Last month FreshPerspectives explored the anatomy of a “Phishing Attack” and gave some tips on how to recognize attempts to commandeer personal information online. This month we outline how to proactively prevent damage from phishing expeditions and how to respond if you suspect an attack may have succeeded.
To review, ‘phishing’ is the practice of sending fraudulent emails, posing as a legitimate sender, in order to “bait” individuals to reveal personal information such as credit card or Social Security numbers, passwords, and birthdays.
A Little Phishing History
The first phishing incidents were reported in 1996 by AOL, when pirated data was used to gain access to subscribers’ personal financial accounts. A seemingly benign request to confirm one’s password opened individuals’ personal accounts to identity theft and fraud.
Phishing wreaks havoc on email and financial systems. It’s often difficult to determine the extent of the damage up front, as attacks can take weeks or months to run their course. Phishing doesn’t just affect consumers; recently, targeted ‘spear-phishing’ attacks have compromised leading email service providers (ESPs) and businesses alike.
How Can I Protect Myself?
Here are a few valuable tips to avoid becoming the next victim of a phishing expedition:
- Never give out your password or any personal information in an email….ever!
- If any email seems the least bit suspicious or questionable, check with your IT department at work or do your research (examine the “from” address, the header, any embedded links, etc.).
- Be wary of email attachments, and only open those you’re expecting.

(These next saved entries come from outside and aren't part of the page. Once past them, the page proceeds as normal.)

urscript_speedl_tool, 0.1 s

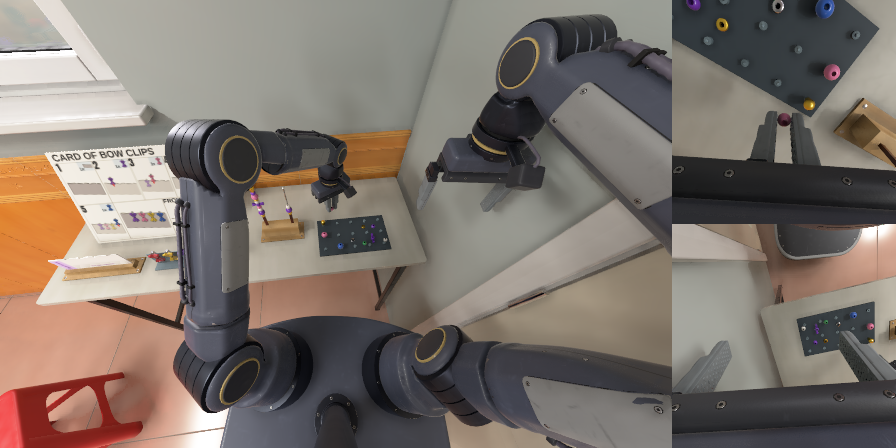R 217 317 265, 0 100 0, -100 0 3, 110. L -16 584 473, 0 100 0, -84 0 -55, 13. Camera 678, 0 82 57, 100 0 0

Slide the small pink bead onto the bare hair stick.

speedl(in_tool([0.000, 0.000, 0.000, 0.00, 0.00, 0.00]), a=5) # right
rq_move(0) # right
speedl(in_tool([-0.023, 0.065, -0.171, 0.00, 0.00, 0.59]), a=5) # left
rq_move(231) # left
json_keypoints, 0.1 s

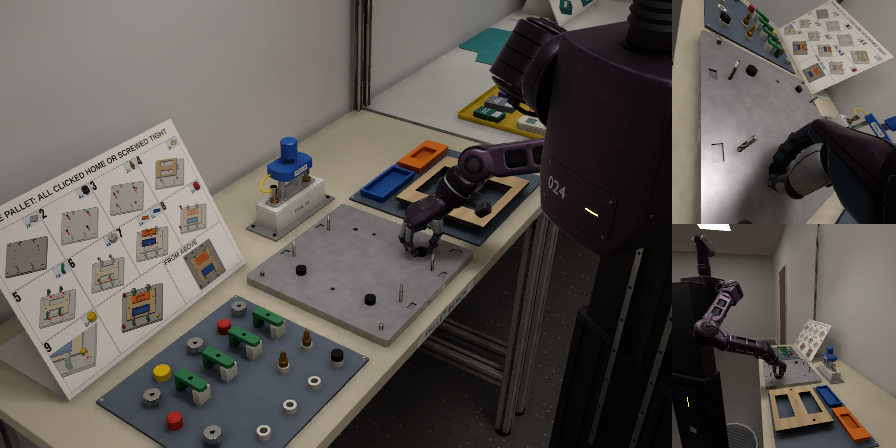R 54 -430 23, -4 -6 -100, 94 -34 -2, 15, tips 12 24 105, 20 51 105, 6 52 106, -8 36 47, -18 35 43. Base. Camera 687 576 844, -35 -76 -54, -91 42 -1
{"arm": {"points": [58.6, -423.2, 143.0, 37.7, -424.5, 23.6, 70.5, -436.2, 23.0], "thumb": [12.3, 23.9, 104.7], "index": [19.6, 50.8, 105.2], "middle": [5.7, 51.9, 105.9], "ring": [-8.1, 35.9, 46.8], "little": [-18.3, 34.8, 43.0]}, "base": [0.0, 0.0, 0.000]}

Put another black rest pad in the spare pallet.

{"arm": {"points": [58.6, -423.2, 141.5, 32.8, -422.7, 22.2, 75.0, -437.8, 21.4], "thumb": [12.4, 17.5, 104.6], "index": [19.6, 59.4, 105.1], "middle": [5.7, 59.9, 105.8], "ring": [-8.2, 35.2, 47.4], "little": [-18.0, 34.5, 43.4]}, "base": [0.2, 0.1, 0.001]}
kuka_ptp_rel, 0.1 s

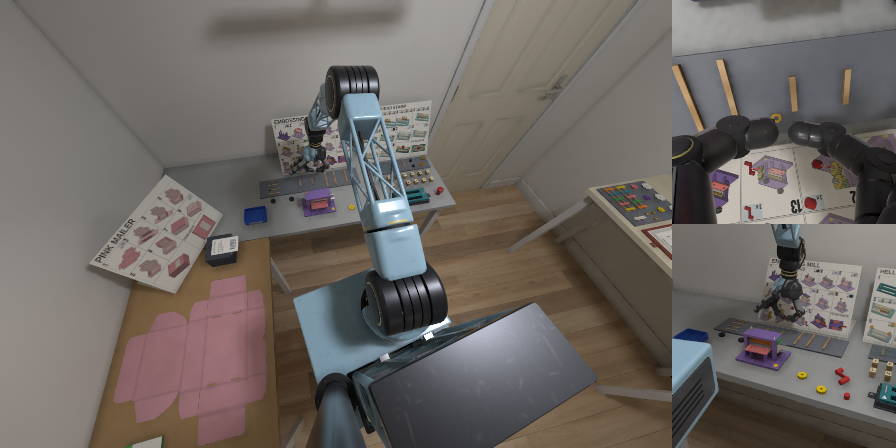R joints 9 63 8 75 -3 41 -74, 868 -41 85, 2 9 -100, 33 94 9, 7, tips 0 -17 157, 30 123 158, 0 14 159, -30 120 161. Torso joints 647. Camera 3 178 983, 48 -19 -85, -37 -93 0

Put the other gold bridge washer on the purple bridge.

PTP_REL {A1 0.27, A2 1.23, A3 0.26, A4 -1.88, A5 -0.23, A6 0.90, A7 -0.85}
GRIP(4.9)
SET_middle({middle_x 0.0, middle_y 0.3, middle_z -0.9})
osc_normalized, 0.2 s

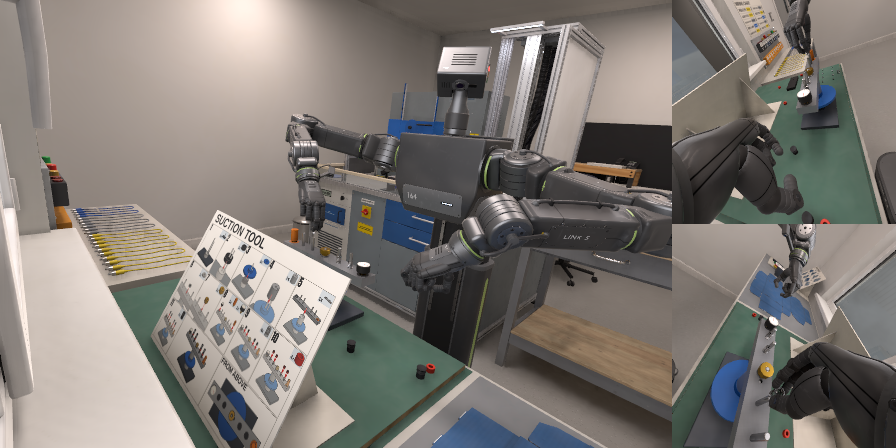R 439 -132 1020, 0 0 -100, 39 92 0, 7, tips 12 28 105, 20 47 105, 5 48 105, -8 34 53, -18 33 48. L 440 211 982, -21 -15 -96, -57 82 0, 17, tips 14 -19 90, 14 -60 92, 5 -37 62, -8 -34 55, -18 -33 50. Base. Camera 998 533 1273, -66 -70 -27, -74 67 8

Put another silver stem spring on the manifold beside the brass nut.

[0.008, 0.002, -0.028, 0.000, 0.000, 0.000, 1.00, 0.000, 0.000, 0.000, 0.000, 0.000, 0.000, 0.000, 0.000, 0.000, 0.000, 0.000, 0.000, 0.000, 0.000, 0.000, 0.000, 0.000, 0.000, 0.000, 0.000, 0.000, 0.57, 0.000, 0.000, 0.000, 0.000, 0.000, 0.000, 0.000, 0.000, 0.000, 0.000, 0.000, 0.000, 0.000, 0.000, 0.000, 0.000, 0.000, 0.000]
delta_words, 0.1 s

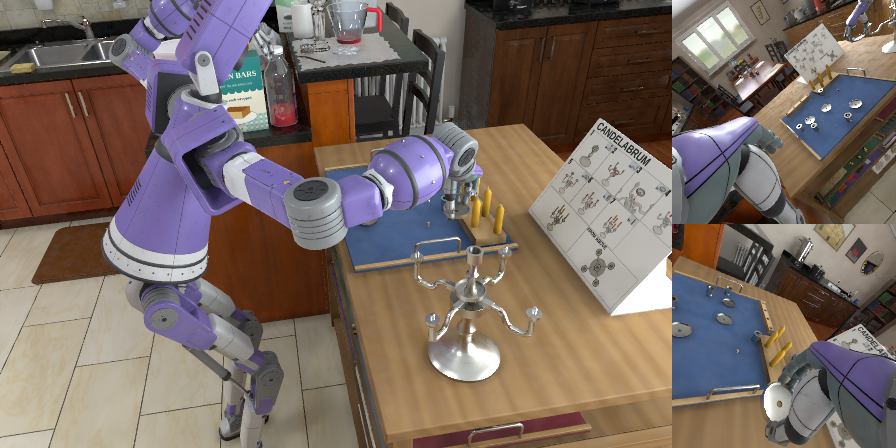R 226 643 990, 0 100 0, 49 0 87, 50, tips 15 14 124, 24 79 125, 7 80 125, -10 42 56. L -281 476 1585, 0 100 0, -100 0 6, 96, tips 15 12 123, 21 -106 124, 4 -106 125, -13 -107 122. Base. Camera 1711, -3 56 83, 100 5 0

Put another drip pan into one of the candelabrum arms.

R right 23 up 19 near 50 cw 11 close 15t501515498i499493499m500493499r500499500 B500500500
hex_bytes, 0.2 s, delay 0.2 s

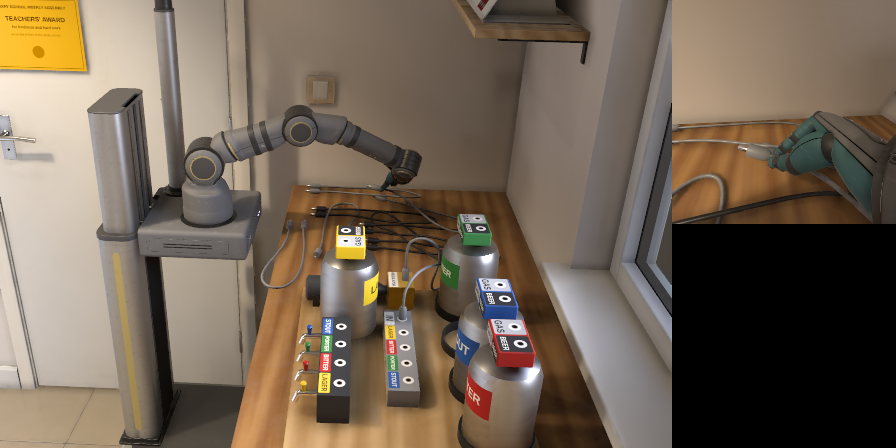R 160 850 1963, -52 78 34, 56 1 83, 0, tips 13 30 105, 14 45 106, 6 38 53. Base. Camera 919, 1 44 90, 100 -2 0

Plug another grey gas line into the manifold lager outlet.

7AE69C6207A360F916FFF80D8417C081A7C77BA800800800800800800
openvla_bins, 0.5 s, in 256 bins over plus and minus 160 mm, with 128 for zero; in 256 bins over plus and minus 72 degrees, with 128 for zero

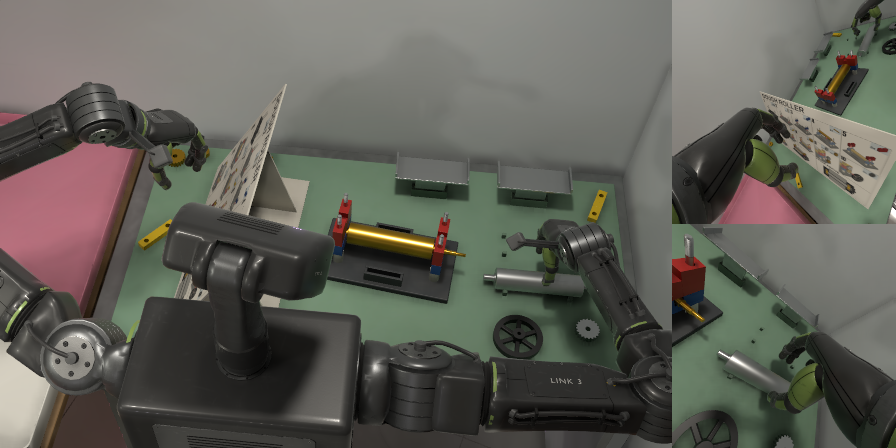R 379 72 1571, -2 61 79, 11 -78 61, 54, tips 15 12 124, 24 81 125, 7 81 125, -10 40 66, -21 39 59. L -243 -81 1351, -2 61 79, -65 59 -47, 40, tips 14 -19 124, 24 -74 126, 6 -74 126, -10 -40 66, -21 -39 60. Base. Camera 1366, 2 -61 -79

- Learn common phishing styles. Whether it’s a long-lost friend sending you a link to wedding pictures, or an acquaintance supposedly trapped abroad and in need of funds, don’t fall for it.
- Exercise caution when updating or patching software. Ensure all update requests originate from inside the software. They should never come from a link inside an email.
- Whenever entering personal information on the web, make sure the URL begins with “https” instead of the usual “http.” The “s” stands for secure.
- Keep your security system up-to-date to reduce vulnerabilities. Set your anti-virus protection to update automatically. The knowledgebase on malware is constantly growing, so the sooner your system can recognize fresh attacks, the better.
What If I Took the Bait?
If you clicked on a link and immediately regretted it, don’t panic. The damage might not be done yet. But don’t put your head in the sand. Act immediately, before your computer starts slowing down or acting strange. If it’s a work computer, contact your IT department ASAP. If you’re at home, call your favorite techie to see if they can resolve the problem before more damage is done.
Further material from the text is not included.